Je n'ai pas pu m'expliquer ne pouvant avoir la parole.
C'était bien la première fois que je me faisais traiter ainsi par une personne, un élu de surcroît.
En tant que bénévole, souhaitant animer culturellement la ville, ne comptant ni mon temps, ni mon argent (les membres d'associations me comprendront) je trouvais cette attitude assez déplacée.
Par ailleurs, j'étais sidéré d'apprendre que nous devions faire viser la programmation par un élu. Une première.
Aucune structure associative ou autre ne présente sa programmation à la sanction de son maire sauf peut-être à Vitrolles ou à Toulon le siècle dernier.
Ne pouvant être reçu, un courrier a été adressé à l'élu pour expliquer ce malentendu ... que l'association allait payer cash ...
Descente de gendarmerie sur le lieu de travail d'un membre de l'association au motif ... que la randonnée chantée prévue dans le festival était soi-disant une manifestation de la Confédération Paysanne (syndicat de M. Dufour); ce qui était faux naturellement. Nous y reviendrons.
Le festival était menacé de ne pas recevoir la subvention promise (1.500€). Le nom de l'association fut l'objet d'un mauvais jeu de mot « Barb'ATTAC ».
Et consigne fut donner aux conseillers municipaux de la majorité municipale de ne pas se déplacer au vernissage de l'exposition organisée au théâtre.
En effet aucun élu de la majorité ne fût présent, encore moins l'adjointe à la culture.
Le clou du festival a été la randonnée chantée animée par le groupe la Loure qui s'est déroulée sur la commune rurale de la Gohannière.
Accrochez vous.
Au retour de la promenade, un goûter fut offert aux randonneurs. Les participants ont eu la surprise de voire passer un véhicule de la gendarmerie sur la place de la mairie où avait lieu la collation. J'ai appris que le soir même par un journaliste présent au départ de la randonnée qu'un véhicule de la police nationale était planqué dans un chemin à nous observer.
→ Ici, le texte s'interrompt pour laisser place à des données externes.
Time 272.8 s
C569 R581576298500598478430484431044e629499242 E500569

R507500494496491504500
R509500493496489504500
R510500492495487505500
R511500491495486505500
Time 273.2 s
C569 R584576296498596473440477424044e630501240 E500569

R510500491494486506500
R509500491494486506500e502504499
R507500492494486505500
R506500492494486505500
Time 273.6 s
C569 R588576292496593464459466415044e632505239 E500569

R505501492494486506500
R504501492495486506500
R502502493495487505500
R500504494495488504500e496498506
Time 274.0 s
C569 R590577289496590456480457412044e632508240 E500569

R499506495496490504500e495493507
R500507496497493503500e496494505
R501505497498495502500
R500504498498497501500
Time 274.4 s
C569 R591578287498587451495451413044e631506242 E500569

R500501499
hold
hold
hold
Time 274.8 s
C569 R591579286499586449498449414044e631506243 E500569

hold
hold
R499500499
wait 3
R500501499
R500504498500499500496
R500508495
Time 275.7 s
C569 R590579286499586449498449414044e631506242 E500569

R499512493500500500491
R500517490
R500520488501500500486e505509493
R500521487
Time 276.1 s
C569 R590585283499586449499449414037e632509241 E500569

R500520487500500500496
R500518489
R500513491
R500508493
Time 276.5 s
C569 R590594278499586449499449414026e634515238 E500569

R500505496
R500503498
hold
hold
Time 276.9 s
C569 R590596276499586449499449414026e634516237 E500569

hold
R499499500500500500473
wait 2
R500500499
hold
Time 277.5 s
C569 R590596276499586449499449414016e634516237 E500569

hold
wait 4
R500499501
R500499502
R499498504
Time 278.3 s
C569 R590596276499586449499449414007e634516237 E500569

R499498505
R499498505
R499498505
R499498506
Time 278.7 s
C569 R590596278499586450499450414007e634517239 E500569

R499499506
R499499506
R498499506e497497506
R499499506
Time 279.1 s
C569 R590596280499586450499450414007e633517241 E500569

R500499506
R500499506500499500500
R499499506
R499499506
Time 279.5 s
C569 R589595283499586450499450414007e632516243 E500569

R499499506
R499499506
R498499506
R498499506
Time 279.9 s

Il ne manquait plus qu'un avion de reconnaisance AWACS ou un satelite d'observation (espion) pour couronner le tout ...
Il nous en fallait un plus que cela pour nous démotiver.
Cette édition était un succès. Le bilan moral et financier était positif (le festival avait rencontré son public et un bénéfice substantiel s'était dégagé à l'issue de la manifestation).
De quoi envisager avec sérénité une seconde édition en 2003.
Pour cette édition, nous avons rencontré le maire, ré-expliquant le malentendu et afin de présenter les grandes lignes de l'édition à venir et solliciter un soutien financier et technique .
Un des temps forts de ce festival a été le direct de France 3 Normandie à Avranches place de la mairie à travers l'émission "Télépomme". Son producteur, Richard Plumet, avait répondu favorablement à l'invitation du festival.
Le maire était présent à mes cotés sur le plateau télé expliquant entre-autre le grand projet en cours : le musée des manuscrits du Mont-Saint-Michel pas encore dénommé Scriptorial.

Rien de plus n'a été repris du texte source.